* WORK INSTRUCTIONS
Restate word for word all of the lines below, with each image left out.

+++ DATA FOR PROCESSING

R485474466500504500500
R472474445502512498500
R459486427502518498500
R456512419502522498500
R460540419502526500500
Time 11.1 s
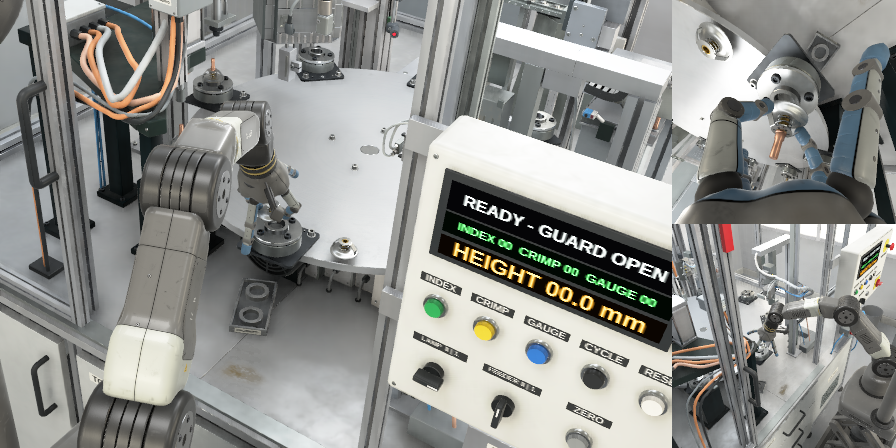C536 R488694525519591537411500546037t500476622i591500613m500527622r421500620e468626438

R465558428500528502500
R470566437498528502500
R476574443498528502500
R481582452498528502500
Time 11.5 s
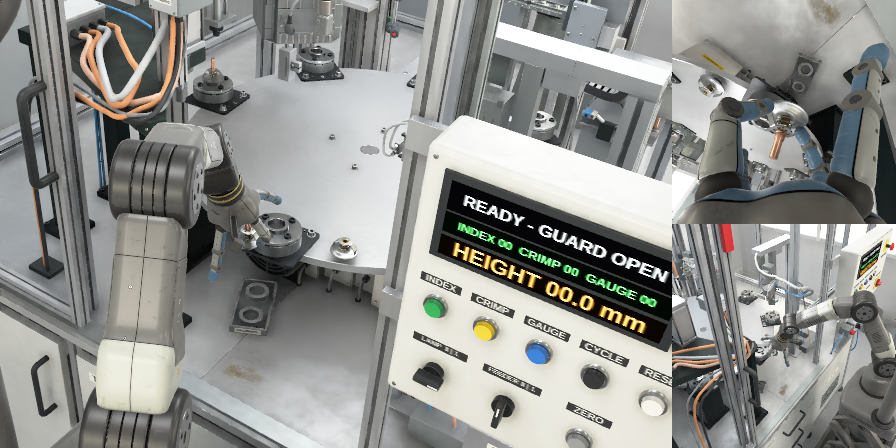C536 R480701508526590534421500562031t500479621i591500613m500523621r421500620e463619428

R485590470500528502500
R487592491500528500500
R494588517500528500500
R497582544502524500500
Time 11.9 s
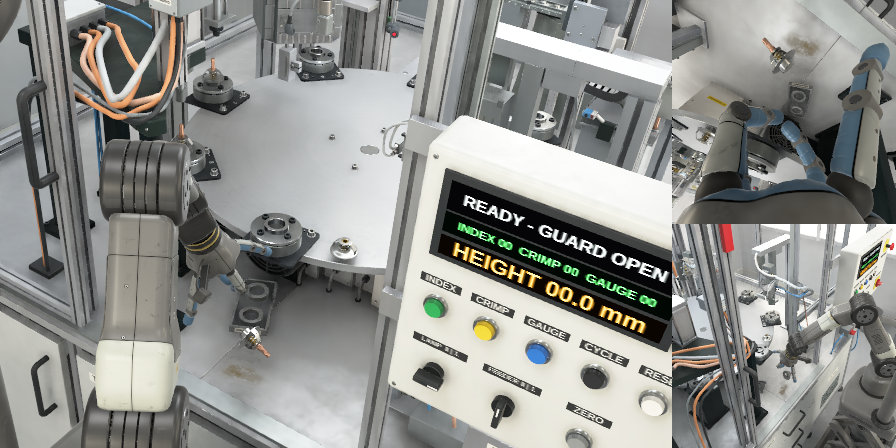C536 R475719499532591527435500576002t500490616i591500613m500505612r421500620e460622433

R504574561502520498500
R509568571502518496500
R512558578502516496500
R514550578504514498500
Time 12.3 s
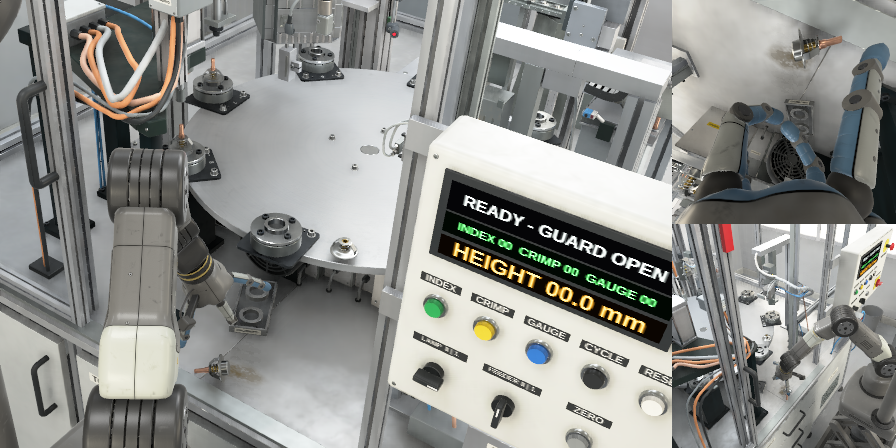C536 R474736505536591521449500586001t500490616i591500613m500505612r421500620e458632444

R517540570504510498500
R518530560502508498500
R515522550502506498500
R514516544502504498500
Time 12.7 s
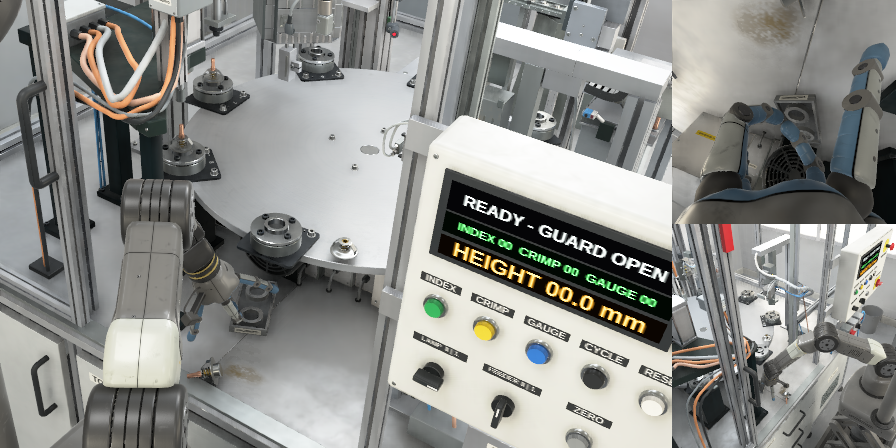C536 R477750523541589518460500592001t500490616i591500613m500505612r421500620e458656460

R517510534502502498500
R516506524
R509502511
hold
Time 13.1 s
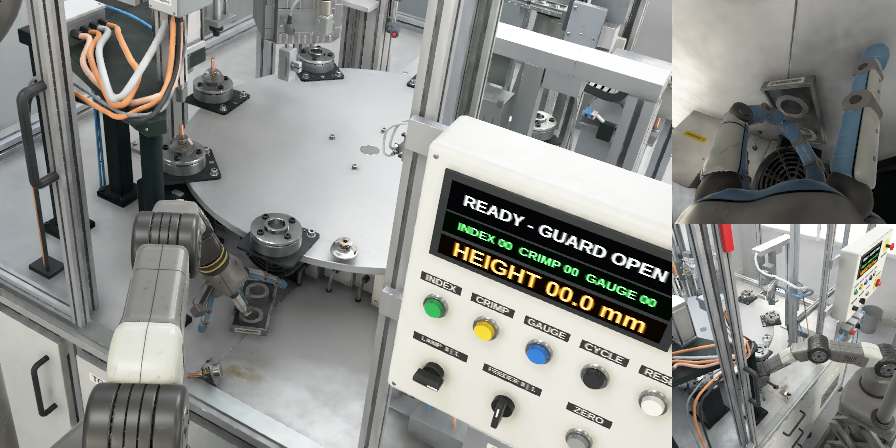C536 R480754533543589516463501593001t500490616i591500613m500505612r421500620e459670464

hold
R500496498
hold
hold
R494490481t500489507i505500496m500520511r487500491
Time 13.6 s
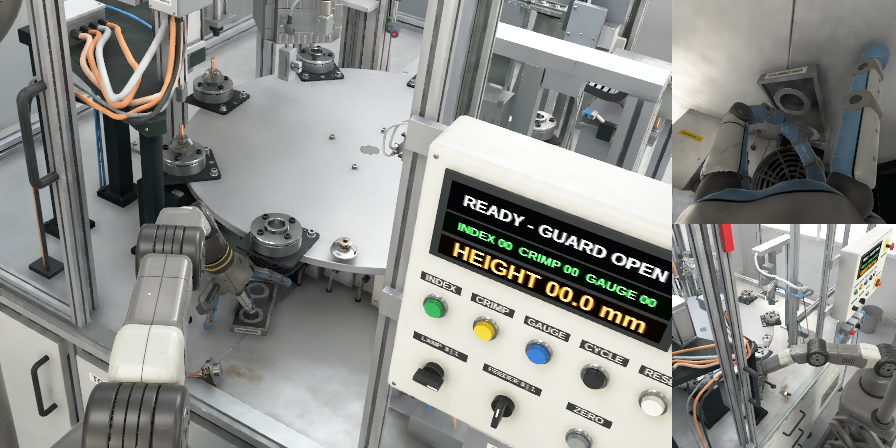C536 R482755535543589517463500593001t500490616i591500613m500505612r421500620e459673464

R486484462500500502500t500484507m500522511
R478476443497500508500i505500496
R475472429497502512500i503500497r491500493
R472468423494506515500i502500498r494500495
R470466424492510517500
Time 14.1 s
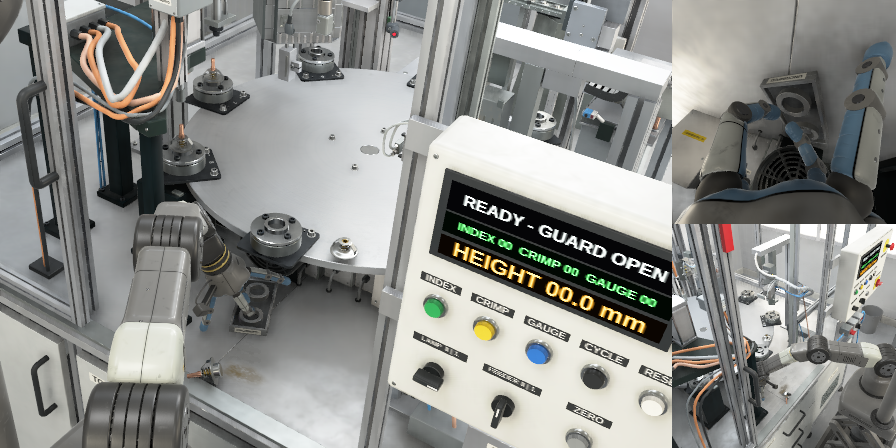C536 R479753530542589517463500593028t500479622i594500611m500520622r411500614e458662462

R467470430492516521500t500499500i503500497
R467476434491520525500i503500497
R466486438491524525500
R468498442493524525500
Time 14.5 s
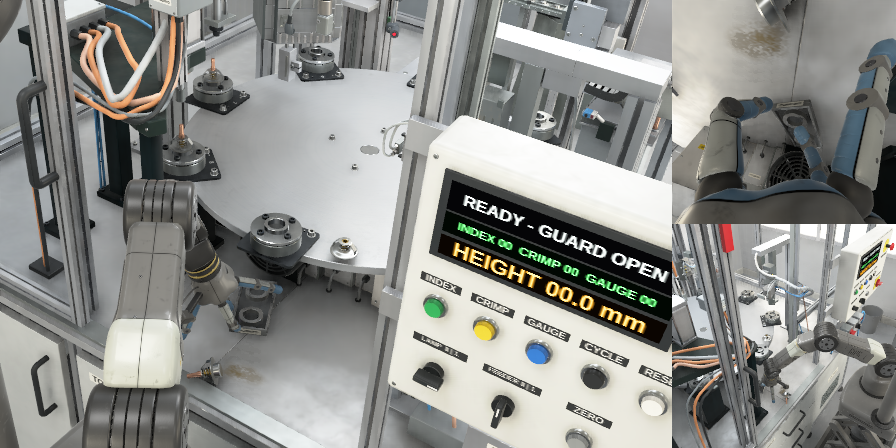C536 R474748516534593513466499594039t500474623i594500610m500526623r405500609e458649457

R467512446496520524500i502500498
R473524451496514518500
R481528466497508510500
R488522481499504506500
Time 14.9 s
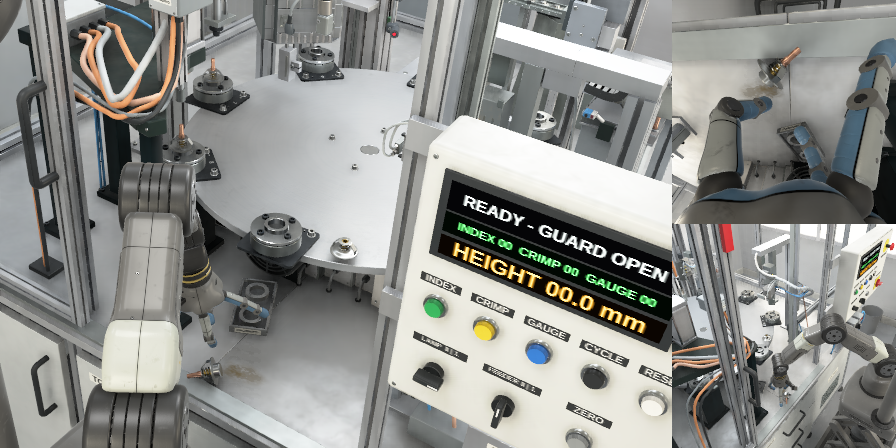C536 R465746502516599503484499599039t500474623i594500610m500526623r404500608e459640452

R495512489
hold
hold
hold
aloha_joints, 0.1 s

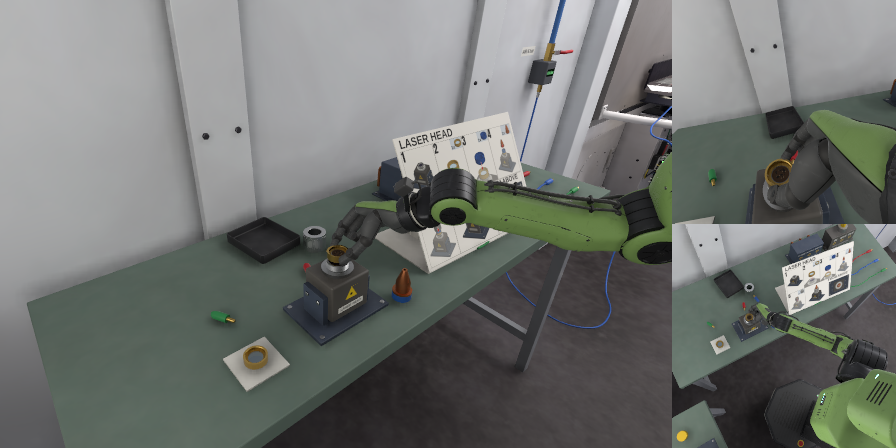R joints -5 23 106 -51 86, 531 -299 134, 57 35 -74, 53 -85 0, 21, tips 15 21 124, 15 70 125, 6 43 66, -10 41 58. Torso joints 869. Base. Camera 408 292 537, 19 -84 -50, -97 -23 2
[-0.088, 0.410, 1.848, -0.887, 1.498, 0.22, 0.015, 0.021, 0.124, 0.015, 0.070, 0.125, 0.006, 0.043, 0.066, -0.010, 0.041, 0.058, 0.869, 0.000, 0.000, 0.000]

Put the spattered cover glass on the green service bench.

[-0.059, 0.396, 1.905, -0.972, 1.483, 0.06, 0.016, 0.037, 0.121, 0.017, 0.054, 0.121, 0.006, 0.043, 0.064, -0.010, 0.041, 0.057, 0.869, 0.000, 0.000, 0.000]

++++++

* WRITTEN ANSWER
R485474466500504500500
R472474445502512498500
R459486427502518498500
R456512419502522498500
R460540419502526500500
Time 11.1 s
C536 R488694525519591537411500546037t500476622i591500613m500527622r421500620e468626438

R465558428500528502500
R470566437498528502500
R476574443498528502500
R481582452498528502500
Time 11.5 s
C536 R480701508526590534421500562031t500479621i591500613m500523621r421500620e463619428

R485590470500528502500
R487592491500528500500
R494588517500528500500
R497582544502524500500
Time 11.9 s
C536 R475719499532591527435500576002t500490616i591500613m500505612r421500620e460622433

R504574561502520498500
R509568571502518496500
R512558578502516496500
R514550578504514498500
Time 12.3 s
C536 R474736505536591521449500586001t500490616i591500613m500505612r421500620e458632444

R517540570504510498500
R518530560502508498500
R515522550502506498500
R514516544502504498500
Time 12.7 s
C536 R477750523541589518460500592001t500490616i591500613m500505612r421500620e458656460

R517510534502502498500
R516506524
R509502511
hold
Time 13.1 s
C536 R480754533543589516463501593001t500490616i591500613m500505612r421500620e459670464

hold
R500496498
hold
hold
R494490481t500489507i505500496m500520511r487500491
Time 13.6 s
C536 R482755535543589517463500593001t500490616i591500613m500505612r421500620e459673464

R486484462500500502500t500484507m500522511
R478476443497500508500i505500496
R475472429497502512500i503500497r491500493
R472468423494506515500i502500498r494500495
R470466424492510517500
Time 14.1 s
C536 R479753530542589517463500593028t500479622i594500611m500520622r411500614e458662462

R467470430492516521500t500499500i503500497
R467476434491520525500i503500497
R466486438491524525500
R468498442493524525500
Time 14.5 s
C536 R474748516534593513466499594039t500474623i594500610m500526623r405500609e458649457

R467512446496520524500i502500498
R473524451496514518500
R481528466497508510500
R488522481499504506500
Time 14.9 s
C536 R465746502516599503484499599039t500474623i594500610m500526623r404500608e459640452

R495512489
hold
hold
hold
aloha_joints, 0.1 s

R joints -5 23 106 -51 86, 531 -299 134, 57 35 -74, 53 -85 0, 21, tips 15 21 124, 15 70 125, 6 43 66, -10 41 58. Torso joints 869. Base. Camera 408 292 537, 19 -84 -50, -97 -23 2
[-0.088, 0.410, 1.848, -0.887, 1.498, 0.22, 0.015, 0.021, 0.124, 0.015, 0.070, 0.125, 0.006, 0.043, 0.066, -0.010, 0.041, 0.058, 0.869, 0.000, 0.000, 0.000]

Put the spattered cover glass on the green service bench.

[-0.059, 0.396, 1.905, -0.972, 1.483, 0.06, 0.016, 0.037, 0.121, 0.017, 0.054, 0.121, 0.006, 0.043, 0.064, -0.010, 0.041, 0.057, 0.869, 0.000, 0.000, 0.000]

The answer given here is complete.